Italy right to temporarily suspend AstraZeneca vaccine, until EMA confirms it is safe, says Italian health minister.

"Those who have already had the AstraZeneca vaccine have no reason to be worried, this is only a precautionary suspension," said Italy's health minister Roberto Speranza said today during an online healthcare event.

"Vaccines are and remain the fundamental weapon with which to emerge from these difficult months," Speranza told the editor of Italian newspaper Corriere della Sera, Luciano Fontana.

Italy, along with several other European countries, ordered the temporary suspension of the AstraZeneca covid-19 vaccine on 15 March, amid concerns about possible serious side-effects including blood clots.

"Yesterday's decision to suspend AstraZeneca is of a precautionary nature," ahead of a judgement from the European Medicines Agency (EMA), said Speranza, adding that it was "right to be cautious."

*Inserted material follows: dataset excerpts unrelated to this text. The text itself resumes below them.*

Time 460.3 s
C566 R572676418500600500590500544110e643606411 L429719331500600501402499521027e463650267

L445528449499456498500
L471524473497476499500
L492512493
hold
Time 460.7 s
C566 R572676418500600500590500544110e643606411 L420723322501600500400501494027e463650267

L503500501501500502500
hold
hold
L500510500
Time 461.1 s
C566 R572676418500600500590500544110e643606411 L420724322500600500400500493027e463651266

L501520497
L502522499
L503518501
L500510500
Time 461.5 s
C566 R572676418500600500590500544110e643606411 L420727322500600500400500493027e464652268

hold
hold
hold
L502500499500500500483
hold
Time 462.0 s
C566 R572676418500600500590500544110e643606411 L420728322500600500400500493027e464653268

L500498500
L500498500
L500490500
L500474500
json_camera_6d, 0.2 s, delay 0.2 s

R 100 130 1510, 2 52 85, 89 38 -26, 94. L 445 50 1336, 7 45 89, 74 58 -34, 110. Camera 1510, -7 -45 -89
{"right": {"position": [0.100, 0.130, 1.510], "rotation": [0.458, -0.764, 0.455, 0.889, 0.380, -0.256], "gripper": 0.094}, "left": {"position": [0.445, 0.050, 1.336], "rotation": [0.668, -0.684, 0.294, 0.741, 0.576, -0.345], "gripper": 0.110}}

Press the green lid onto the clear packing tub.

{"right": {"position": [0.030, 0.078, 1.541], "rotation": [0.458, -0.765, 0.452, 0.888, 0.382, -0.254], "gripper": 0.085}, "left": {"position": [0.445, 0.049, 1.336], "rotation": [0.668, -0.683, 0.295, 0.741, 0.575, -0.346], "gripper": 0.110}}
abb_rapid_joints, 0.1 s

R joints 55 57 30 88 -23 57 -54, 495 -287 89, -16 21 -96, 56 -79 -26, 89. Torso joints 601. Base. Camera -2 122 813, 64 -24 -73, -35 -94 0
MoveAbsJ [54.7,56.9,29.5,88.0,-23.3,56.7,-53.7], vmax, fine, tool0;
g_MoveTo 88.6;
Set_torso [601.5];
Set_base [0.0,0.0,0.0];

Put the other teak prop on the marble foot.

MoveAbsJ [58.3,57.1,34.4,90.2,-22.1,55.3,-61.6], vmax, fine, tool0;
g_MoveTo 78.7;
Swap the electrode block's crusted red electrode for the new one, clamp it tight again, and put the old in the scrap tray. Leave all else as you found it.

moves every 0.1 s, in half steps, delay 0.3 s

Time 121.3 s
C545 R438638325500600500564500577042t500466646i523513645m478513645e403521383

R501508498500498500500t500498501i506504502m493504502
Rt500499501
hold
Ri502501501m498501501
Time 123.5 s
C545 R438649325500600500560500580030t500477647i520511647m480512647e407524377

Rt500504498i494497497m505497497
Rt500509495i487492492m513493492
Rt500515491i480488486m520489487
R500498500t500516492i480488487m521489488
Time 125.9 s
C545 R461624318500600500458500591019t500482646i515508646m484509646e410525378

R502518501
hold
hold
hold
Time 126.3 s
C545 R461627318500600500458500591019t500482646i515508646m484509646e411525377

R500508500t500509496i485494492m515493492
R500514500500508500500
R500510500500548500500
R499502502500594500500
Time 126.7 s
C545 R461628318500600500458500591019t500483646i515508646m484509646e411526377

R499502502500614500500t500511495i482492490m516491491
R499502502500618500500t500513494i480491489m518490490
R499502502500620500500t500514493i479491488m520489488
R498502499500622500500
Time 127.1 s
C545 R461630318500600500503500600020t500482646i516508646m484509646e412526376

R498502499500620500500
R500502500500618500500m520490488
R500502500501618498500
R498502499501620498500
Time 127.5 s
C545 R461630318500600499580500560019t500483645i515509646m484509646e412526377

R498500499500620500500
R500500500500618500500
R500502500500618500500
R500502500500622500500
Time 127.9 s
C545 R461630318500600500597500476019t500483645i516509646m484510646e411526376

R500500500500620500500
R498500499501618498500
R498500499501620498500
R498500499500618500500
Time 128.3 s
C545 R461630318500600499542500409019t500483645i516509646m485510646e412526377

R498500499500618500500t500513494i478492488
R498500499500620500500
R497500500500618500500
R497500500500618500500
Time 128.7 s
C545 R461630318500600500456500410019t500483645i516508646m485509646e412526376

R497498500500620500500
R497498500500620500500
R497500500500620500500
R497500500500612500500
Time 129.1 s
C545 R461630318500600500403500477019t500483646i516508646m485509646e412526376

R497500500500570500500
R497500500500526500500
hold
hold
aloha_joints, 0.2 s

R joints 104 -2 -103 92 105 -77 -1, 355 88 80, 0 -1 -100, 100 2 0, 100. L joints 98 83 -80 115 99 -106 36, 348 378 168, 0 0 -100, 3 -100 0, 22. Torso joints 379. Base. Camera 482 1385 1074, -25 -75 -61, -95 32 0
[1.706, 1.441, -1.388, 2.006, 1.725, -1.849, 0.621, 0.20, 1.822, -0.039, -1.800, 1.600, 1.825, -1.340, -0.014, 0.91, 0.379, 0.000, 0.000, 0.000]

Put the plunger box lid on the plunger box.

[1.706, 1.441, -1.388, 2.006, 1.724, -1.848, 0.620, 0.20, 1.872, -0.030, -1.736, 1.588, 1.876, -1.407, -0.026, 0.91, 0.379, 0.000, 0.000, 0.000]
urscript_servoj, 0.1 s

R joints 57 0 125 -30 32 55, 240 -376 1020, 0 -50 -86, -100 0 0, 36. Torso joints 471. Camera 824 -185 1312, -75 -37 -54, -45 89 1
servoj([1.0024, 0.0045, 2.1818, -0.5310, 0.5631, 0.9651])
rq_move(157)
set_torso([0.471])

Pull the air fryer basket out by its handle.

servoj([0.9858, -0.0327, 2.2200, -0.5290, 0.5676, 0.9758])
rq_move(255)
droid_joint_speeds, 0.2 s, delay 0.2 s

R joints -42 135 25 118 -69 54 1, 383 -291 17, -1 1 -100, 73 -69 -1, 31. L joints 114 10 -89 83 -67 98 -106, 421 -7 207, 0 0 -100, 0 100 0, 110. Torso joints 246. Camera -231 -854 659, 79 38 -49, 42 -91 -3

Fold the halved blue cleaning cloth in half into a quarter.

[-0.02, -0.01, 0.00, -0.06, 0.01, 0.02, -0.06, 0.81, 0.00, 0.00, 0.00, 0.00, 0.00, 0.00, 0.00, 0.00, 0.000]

The decision by Germany, France, Italy to suspend AstraZeneca was described as “political choice" by Nicola Magrini, the head of Italy’s medicines authority AIFA.

Magrini told Italian newspaper La Repubblica that AstraZeneca was safe and that the benefit to risk ratio of the jab is “largely positive,” adding that in Italy there have been eight deaths and four cases of serious side-effects following vaccinations, "in some cases many days later."

Magrini also reassured those who had the first AstraZeneca dose, stating: "Adverse reactions, when they happen, occur in the hours immediately after the injection. We must have faith in research and in the vaccination plan."

Yesterday Italy's coronavirus emergency commissioner General Francesco Figliuolo signed an order stating that if any vaccine doses are left over at the end of the day and cannot be stored they should be administered to whoever is "available in that moment" to avoid waste.

In recent days Italy gave the green light to Johnson & Johnson’s single-dose coronavirus vaccine, the fourth to be licensed by AIFA after Pfizer-BionTech, Moderna and AstraZeneca.

Last week Figliuolo announced a plan to accelerate Italy's vaccination campaign which has been dogged by delays and shortfalls in vaccines.

The goal is to reach half a million doses per day nationwide and vaccinate at least 80 per cent of the population by September.